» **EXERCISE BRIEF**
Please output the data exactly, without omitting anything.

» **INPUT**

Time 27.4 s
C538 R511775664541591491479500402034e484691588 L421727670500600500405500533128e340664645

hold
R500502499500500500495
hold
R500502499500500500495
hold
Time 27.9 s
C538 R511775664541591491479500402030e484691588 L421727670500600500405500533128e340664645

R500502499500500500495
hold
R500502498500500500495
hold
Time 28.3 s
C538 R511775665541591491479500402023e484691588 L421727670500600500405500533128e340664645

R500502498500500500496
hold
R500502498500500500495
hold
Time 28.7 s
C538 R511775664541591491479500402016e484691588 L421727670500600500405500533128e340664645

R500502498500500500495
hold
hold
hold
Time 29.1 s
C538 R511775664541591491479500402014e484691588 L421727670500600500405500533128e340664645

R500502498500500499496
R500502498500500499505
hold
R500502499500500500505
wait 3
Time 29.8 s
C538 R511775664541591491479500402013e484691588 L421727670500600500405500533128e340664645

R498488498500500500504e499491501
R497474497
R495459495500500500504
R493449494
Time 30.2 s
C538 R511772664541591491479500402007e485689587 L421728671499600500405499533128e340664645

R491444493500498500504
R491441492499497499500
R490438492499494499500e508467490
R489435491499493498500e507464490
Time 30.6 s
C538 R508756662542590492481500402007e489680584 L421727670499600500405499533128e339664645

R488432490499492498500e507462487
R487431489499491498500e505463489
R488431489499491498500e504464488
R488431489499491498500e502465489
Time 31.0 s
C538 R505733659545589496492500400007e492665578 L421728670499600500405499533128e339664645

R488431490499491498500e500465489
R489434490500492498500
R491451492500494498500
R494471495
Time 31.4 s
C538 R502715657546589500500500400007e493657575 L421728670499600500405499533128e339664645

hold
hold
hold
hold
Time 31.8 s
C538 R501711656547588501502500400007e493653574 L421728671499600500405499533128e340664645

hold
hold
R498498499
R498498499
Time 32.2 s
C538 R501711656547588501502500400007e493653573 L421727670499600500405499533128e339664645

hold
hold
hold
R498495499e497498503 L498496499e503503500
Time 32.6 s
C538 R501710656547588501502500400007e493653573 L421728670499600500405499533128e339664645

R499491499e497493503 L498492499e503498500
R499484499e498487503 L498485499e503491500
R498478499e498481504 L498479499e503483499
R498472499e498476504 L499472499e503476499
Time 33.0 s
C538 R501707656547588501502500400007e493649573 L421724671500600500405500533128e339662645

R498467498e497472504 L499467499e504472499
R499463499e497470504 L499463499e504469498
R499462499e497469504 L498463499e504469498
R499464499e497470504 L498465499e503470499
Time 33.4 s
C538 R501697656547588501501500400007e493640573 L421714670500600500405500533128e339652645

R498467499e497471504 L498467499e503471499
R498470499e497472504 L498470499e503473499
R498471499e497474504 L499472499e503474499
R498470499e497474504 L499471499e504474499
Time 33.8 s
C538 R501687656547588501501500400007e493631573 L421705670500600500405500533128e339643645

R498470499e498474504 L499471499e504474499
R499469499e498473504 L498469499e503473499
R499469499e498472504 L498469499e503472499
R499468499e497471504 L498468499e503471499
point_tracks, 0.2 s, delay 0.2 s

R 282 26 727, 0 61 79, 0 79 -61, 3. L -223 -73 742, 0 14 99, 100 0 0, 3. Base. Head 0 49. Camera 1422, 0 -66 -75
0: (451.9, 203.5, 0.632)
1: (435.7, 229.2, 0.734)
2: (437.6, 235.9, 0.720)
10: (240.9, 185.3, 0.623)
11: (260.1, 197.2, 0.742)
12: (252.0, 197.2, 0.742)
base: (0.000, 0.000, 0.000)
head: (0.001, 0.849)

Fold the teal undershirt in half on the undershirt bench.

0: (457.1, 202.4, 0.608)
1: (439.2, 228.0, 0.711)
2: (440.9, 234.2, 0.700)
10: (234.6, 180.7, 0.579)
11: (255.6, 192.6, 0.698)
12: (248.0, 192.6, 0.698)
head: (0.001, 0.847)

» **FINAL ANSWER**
Time 27.4 s
C538 R511775664541591491479500402034e484691588 L421727670500600500405500533128e340664645

hold
R500502499500500500495
hold
R500502499500500500495
hold
Time 27.9 s
C538 R511775664541591491479500402030e484691588 L421727670500600500405500533128e340664645

R500502499500500500495
hold
R500502498500500500495
hold
Time 28.3 s
C538 R511775665541591491479500402023e484691588 L421727670500600500405500533128e340664645

R500502498500500500496
hold
R500502498500500500495
hold
Time 28.7 s
C538 R511775664541591491479500402016e484691588 L421727670500600500405500533128e340664645

R500502498500500500495
hold
hold
hold
Time 29.1 s
C538 R511775664541591491479500402014e484691588 L421727670500600500405500533128e340664645

R500502498500500499496
R500502498500500499505
hold
R500502499500500500505
wait 3
Time 29.8 s
C538 R511775664541591491479500402013e484691588 L421727670500600500405500533128e340664645

R498488498500500500504e499491501
R497474497
R495459495500500500504
R493449494
Time 30.2 s
C538 R511772664541591491479500402007e485689587 L421728671499600500405499533128e340664645

R491444493500498500504
R491441492499497499500
R490438492499494499500e508467490
R489435491499493498500e507464490
Time 30.6 s
C538 R508756662542590492481500402007e489680584 L421727670499600500405499533128e339664645

R488432490499492498500e507462487
R487431489499491498500e505463489
R488431489499491498500e504464488
R488431489499491498500e502465489
Time 31.0 s
C538 R505733659545589496492500400007e492665578 L421728670499600500405499533128e339664645

R488431490499491498500e500465489
R489434490500492498500
R491451492500494498500
R494471495
Time 31.4 s
C538 R502715657546589500500500400007e493657575 L421728670499600500405499533128e339664645

hold
hold
hold
hold
Time 31.8 s
C538 R501711656547588501502500400007e493653574 L421728671499600500405499533128e340664645

hold
hold
R498498499
R498498499
Time 32.2 s
C538 R501711656547588501502500400007e493653573 L421727670499600500405499533128e339664645

hold
hold
hold
R498495499e497498503 L498496499e503503500
Time 32.6 s
C538 R501710656547588501502500400007e493653573 L421728670499600500405499533128e339664645

R499491499e497493503 L498492499e503498500
R499484499e498487503 L498485499e503491500
R498478499e498481504 L498479499e503483499
R498472499e498476504 L499472499e503476499
Time 33.0 s
C538 R501707656547588501502500400007e493649573 L421724671500600500405500533128e339662645

R498467498e497472504 L499467499e504472499
R499463499e497470504 L499463499e504469498
R499462499e497469504 L498463499e504469498
R499464499e497470504 L498465499e503470499
Time 33.4 s
C538 R501697656547588501501500400007e493640573 L421714670500600500405500533128e339652645

R498467499e497471504 L498467499e503471499
R498470499e497472504 L498470499e503473499
R498471499e497474504 L499472499e503474499
R498470499e497474504 L499471499e504474499
Time 33.8 s
C538 R501687656547588501501500400007e493631573 L421705670500600500405500533128e339643645

R498470499e498474504 L499471499e504474499
R499469499e498473504 L498469499e503473499
R499469499e498472504 L498469499e503472499
R499468499e497471504 L498468499e503471499
point_tracks, 0.2 s, delay 0.2 s

R 282 26 727, 0 61 79, 0 79 -61, 3. L -223 -73 742, 0 14 99, 100 0 0, 3. Base. Head 0 49. Camera 1422, 0 -66 -75
0: (451.9, 203.5, 0.632)
1: (435.7, 229.2, 0.734)
2: (437.6, 235.9, 0.720)
10: (240.9, 185.3, 0.623)
11: (260.1, 197.2, 0.742)
12: (252.0, 197.2, 0.742)
base: (0.000, 0.000, 0.000)
head: (0.001, 0.849)

Fold the teal undershirt in half on the undershirt bench.

0: (457.1, 202.4, 0.608)
1: (439.2, 228.0, 0.711)
2: (440.9, 234.2, 0.700)
10: (234.6, 180.7, 0.579)
11: (255.6, 192.6, 0.698)
12: (248.0, 192.6, 0.698)
head: (0.001, 0.847)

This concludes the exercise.